Our country is in grave danger. Sixty-three years after Mr Jinnah gave us a great country, little men, mired in corruption, have hijacked it and destroyed his legacy. It is hard to exaggerate the baleful impact of Zardari’s rule: the oligarch and the mafia who have stolen every asset of any value, the inflation that has ruined the middle class and the poor, the corruption that has corroded all values and humiliated every decent citizen; and the insecurities that have filled everyone with fear and anxiety.

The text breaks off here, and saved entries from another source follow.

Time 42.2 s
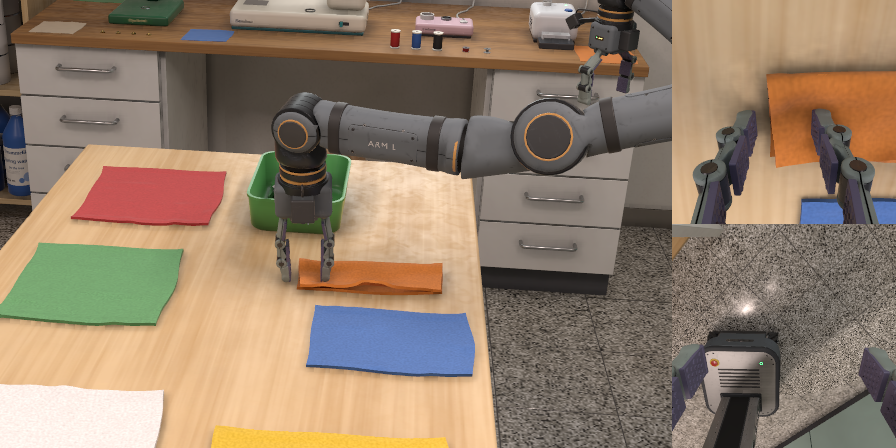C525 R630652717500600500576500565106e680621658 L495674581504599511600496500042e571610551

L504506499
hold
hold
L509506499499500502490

Pakistan is descending into chaos and is caught between a hard place and many rocks. The political arena seems more like a forum of mass entertainment than a place of serious deliberation. Parliament, the chief instrument of democracy is cowed, timid, a virtual paralytic, over-paid and under-employed, totally insensitive to the sufferings of the people it claims to represent.
The present leadership is taking Pakistan to a perilous place. The course they are on leads downhill. It appears as if we are on a phantom train that is fast gathering momentum and we cannot get off.
Why are people who owe everything to this country so silent? The tragedy is that each person feels what is wrong and knows what is required to be done; they all lament over it, ritualistically, in drawing rooms across the country but none has the will or energy needed to seek something better; all have lofty ideals, hopes, aspirations, desires, regrets, sorrows and joys which produce no visible and durable results.
What will become of poor Pakistan? “What the end will be”, Carlyle wrote, “is known to no mortal; that the end is near all mortals may know”.